Method of flushing a coil pipes(s) of a heat exchanger
Abstract
A heat exchanger coil pipe is internally cleaned off dirt deposits by forcing ice and water to pass the pipe. A system for carrying out the cleaning comprises a suction pump, a wastewater collecting tank, a suction hose for connection between the waste and wash water collecting tank and a heat transfer medium inlet or outlet of the pipe and an ice-feeding hose provided at one end with a hopper and connectable at the other end to the heat transfer medium outlet or inlet pipe. In the state of the suction hose being connected to the heat transfer medium inlet or outlet and the suction hose being connected to the heat transfer medium outlet or inlet, ice and water are supplied from the hopper and drawn into the ice by suction from the suction pump to flow in the coil pipe and collected into the wastewater collecting tank.
Claims
exact text as granted — not AI-modifiedThe invention claimed is:
1. A method of internally cleaning a coil pipe of a heat exchanger, said heat exchanger including an outlet and an inlet providing fluid communication with said coil pipe, said method comprising:
(1) flushing said coil pipe in a first flow direction by:
connecting a first end of a suction hose to said heat exchanger inlet;
connecting a second end of said suction hose to a suction pump and a waste-and-wash water collecting tank; and
connecting one end of an ice-feeding hose to said heat exchanger outlet and a second end of said ice-feeding hose to a hopper;
supplying an ice and water mixture into said hopper;
engaging said suction pump to create a suction effective so that the ice and water are suctioned into said coil pipe outlet, pass internally through said coil pipe in a reverse flow direction towards said inlet, exit said inlet, and collect in said waste-and-wash water collecting tank, wherein a negative pressure created by said suction does not exceed a value equal in magnitude to ambient atmospheric pressure;
(2) flushing said coil pipe in a second flow direction by:
connecting said first end of said suction hose to said heat exchanger outlet;
connecting said second end of said suction hose to said suction pump and said waste-and-wash water collecting tank; and
connecting said one end of said ice-feeding hose to said heat exchanger inlet and said second end of said ice-feeding hose to said hopper;
supplying said ice and water mixture into said hopper;
engaging said suction pump to create the suction effective so that the ice and water are suctioned into said coil pipe inlet, pass internally through said coil pipe in a normal flow direction towards said outlet, exit said outlet, and collect in said waste-and-wash water collecting tank, wherein the negative pressure created by said suction does not exceed the value equal in magnitude to said ambient atmospheric pressure ; and
(3) alternately flushing said coil pipe in said first and second flow directions for cleaning said coil pipe.

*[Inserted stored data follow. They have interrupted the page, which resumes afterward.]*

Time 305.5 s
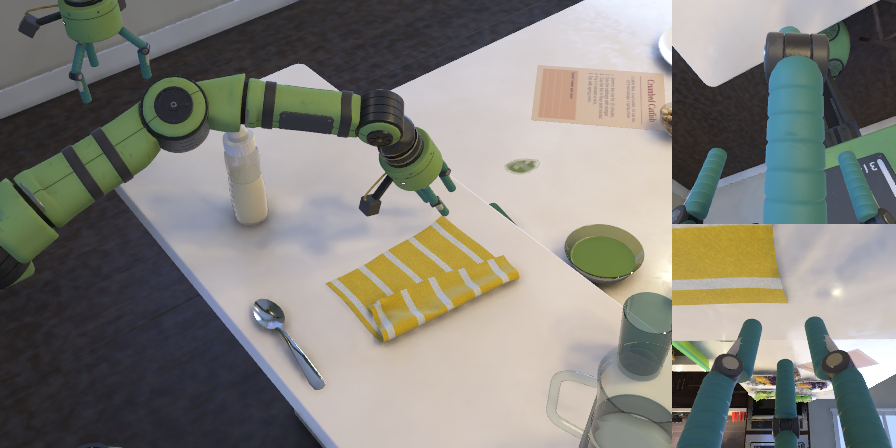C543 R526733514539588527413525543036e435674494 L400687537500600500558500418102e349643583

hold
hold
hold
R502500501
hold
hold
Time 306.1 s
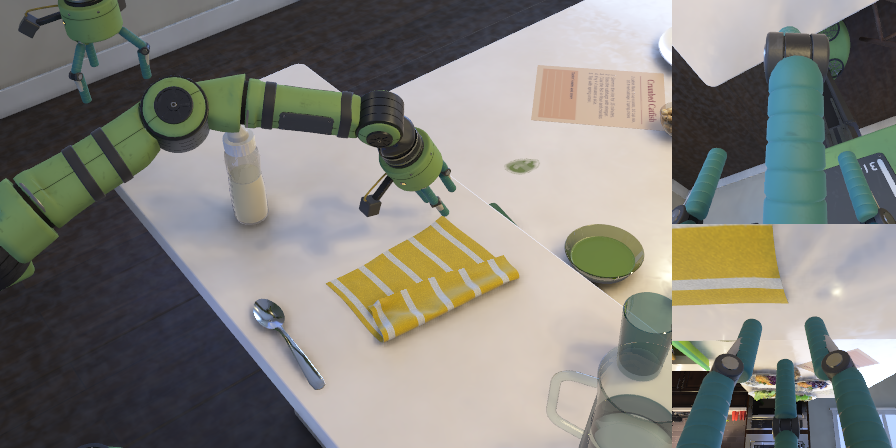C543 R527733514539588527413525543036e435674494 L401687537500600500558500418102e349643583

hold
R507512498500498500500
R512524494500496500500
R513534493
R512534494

2. The method according to claim 1 , further comprising providing a transparent portion in said ice feeding hose for enabling visual inspection of the flow of waste-and-wash water therethrough.
3. The method according to claim 1 , wherein the ice and water are mixed in a ratio of 1 (ice) to 4˜6 (water).
4. The method according to claim 1 , wherein the ice is prepared in a form of a cube having a side length of about ⅓-⅔ of an inside diameter of said heat exchanger coil pipe.
5. A method of internally cleaning a copper coil pipe of a heat exchanger, said heat exchanger including an outlet and an inlet providing fluid communication with said coil pipe, said method comprising:
(1) flushing said coil pipe in a first flow direction by:
connecting a first end of a suction hose to said heat exchanger inlet;
providing a carriage and disposing a suction pump and a waste-and-wash water collector tank on said carriage;
connecting a second end of said suction hose to said suction pump and said waste-and-wash water collecting tank; and
connecting one end of an ice-feeding hose to said heat exchanger outlet and a second end of said ice-feeding hose to a hopper;
supplying an ice and water mixture into said hopper;
engaging said suction pump to create a suction effective so that the ice and water are suctioned into said coil pipe outlet, pass internally through said coil pipe in a reverse flow direction towards said inlet, exit said inlet, and collect in said waste-and-wash water collecting tank, wherein a negative pressure created by said suction does not exceed a value equal in magnitude to ambient atmospheric pressure;
(2) flushing said coil pipe in a second flow direction by:
connecting said first end of said suction hose to said heat exchanger outlet;
connecting said second end of said suction hose to said suction pump and said waste-and-wash water collecting tank; and
connecting said one end of said ice-feeding hose to said heat exchanger inlet and said second end of said ice-feeding hose to said hopper;
supplying said ice and water mixture into said hopper;
engaging said suction pump to create the suction effective so that the ice and water are suctioned into said coil pipe inlet, pass internally through said coil pipe in said a normal flow direction towards said outlet, exit said outlet, and collect in said waste-and-wash water collecting tank, wherein the negative pressure created by said suction does not exceed the value equal in magnitude to said ambient atmospheric pressure; and
(3) alternately flushing said coil pipe in said first and second flow directions;
whereby impact energy of said ice cubes and force from said water through said coil pipe and suction hose into said waste-and-wash water collecting tank clean said coil pipe.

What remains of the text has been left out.